Minerals are most often viewed as commodities, and offer the exemplar of an extractive industry. They fit easily within a closed systems view of industry, where improvement in return is gained primarily through increasing efficiencies. Not surprisingly, oil companies, mining companies, and chemical companies are widely believed to be inherently destructive to the environment and to communities.
However, minerals are not inherently evil — living organisms, after all, are a special case of structured mineral exchanges. Recent research on the evolutionary role of minerals has cast doubt on the old view of minerals as dead. Robert Hazen, a research scientist at the Carnegie Institution of Washington’s Geophysical Laboratory and Clarence Robinson Professor of Earth Science says in Scientific American, March 2010, “Looking at the mineral kingdom through the lens of deep time leads to a startling conclusion: most mineral species owe their existence to life”.

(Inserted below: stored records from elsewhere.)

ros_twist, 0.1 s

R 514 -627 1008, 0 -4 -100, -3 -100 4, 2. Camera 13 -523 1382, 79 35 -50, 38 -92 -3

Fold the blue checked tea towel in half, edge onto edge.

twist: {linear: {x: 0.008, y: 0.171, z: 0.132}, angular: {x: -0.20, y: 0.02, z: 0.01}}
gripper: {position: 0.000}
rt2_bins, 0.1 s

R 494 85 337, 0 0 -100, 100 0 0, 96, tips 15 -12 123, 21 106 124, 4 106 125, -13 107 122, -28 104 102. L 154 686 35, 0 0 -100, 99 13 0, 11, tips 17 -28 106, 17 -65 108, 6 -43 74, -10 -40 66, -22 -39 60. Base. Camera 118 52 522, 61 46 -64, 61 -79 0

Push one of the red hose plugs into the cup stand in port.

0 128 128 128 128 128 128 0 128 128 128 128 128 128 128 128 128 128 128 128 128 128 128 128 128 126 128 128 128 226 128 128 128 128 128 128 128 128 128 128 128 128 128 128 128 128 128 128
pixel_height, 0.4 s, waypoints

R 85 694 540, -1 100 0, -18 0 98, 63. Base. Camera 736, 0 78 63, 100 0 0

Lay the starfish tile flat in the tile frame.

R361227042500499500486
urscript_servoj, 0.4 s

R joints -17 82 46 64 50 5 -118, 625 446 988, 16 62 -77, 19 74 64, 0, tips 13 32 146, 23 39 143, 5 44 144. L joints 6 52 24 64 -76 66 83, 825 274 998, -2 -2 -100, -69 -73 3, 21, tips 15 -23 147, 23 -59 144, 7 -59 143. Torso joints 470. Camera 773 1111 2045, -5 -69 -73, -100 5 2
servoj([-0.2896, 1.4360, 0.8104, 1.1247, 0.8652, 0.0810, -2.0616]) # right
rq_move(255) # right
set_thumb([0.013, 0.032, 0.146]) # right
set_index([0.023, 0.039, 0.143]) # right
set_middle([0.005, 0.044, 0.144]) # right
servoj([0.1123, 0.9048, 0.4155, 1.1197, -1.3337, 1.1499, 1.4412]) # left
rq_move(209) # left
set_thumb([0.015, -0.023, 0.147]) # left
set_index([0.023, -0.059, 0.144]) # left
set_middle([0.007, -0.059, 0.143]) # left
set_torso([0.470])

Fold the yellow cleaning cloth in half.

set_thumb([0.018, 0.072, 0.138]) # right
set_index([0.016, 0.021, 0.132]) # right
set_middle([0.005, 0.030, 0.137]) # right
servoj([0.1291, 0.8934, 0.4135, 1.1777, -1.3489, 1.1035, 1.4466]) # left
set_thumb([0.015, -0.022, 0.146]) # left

In other words, minerals are not closed systems. An open systems business that depends on minerals or chemicals — either as its primary product, or as the stuff from which its products are made — understands that it has a responsibility to do no harm through how it extracts, refines, utilizes and disposes of these materials and their by-products. It recognizes that it must maintain a fair and healthy relationship with those communities from which its products are sourced if it is to have a viable future. It may work to restore landscapes disturbed by mining, and it may seek to achieve a goal of zero waste. The mindset is one of quid pro quo, where each party is compensated fairly for impacts it experiences, and impacts are continuously reduced through process improvements.
A business operates from a living systems perspective when it seeks to discover the unique contributions that each mineral can make to life, contributions it would not otherwise be able to make if left in place. The transformation of Dupont’s sodium cyanide program (and the corresponding increase in wealth-generating capacity) depended on truly understanding the molecule’s essence, its role in living systems, and its relationship to the places where it was used or extracted. This understanding profoundly changed the processes by which sodium cyanide was extracted and brought it to a higher order creative use. For titanium dioxide, Dupont was able to significantly change the mining process itself. This reduced mining impacts, renewed the way of life and culture of an entire community, and offered a challenge to the mineral industry as a whole about what was possible when one is willing to take responsibility for outcomes. The proprietary position Dupont achieved increased its own wealth-generating capacity. But the effort also addressed the economic future of the region and its workforce, and the health of its landscapes.
The real challenge is leadership who can change philosophy of work. It is never, for sure, permanent. So that is why later phases in wealth generating options must be developed or the first two or even three sources of wealth can be abused and treated with extractive choices. We will come back to this problem in the last four sources.